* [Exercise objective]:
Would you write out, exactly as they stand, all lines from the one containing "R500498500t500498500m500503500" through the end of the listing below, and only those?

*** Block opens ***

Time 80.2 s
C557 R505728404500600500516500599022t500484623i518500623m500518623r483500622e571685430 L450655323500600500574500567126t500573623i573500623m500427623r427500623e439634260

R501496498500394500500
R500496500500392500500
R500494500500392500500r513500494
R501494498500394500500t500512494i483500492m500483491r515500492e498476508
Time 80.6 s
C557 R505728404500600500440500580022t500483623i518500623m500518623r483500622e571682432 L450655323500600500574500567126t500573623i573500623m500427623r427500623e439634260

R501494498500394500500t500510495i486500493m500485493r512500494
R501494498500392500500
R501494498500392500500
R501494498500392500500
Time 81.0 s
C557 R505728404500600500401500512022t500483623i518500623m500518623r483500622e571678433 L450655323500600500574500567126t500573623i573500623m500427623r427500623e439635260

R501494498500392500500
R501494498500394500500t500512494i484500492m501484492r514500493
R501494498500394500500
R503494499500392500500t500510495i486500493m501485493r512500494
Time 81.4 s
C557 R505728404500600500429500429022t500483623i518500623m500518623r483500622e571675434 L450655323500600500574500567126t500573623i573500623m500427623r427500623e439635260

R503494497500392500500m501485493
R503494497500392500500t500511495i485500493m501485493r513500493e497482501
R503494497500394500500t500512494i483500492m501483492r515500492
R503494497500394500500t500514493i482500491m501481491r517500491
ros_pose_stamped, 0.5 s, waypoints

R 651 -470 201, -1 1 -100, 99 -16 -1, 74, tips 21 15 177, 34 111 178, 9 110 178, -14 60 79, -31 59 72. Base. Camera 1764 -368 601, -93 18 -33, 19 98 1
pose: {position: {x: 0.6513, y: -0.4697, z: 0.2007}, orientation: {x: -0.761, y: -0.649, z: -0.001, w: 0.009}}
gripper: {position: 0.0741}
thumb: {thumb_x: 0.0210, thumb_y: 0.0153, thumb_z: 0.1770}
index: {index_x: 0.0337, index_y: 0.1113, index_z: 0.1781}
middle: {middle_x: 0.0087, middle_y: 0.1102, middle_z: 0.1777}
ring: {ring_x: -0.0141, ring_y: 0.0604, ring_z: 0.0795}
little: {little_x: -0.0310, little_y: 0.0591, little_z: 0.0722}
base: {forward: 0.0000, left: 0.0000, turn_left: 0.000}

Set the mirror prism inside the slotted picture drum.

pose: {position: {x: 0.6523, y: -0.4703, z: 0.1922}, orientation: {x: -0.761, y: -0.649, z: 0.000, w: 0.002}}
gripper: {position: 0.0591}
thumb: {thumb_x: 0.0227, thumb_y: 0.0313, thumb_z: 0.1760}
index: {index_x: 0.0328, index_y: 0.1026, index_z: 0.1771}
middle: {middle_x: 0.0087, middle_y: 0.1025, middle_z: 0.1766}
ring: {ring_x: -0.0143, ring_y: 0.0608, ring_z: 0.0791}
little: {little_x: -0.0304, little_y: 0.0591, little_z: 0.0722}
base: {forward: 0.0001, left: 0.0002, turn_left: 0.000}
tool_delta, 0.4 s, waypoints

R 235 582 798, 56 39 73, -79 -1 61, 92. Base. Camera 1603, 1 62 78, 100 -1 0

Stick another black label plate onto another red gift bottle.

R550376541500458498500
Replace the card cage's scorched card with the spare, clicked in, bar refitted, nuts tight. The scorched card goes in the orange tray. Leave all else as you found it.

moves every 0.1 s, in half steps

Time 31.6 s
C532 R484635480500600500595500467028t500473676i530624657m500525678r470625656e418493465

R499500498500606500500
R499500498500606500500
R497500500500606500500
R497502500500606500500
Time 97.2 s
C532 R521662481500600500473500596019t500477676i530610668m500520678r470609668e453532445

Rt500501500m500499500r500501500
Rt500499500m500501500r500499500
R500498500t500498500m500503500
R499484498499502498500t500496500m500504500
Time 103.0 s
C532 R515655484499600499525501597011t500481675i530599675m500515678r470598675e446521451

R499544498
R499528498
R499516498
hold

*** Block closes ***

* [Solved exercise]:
R500498500t500498500m500503500
R499484498499502498500t500496500m500504500
Time 103.0 s
C532 R515655484499600499525501597011t500481675i530599675m500515678r470598675e446521451

R499544498
R499528498
R499516498
hold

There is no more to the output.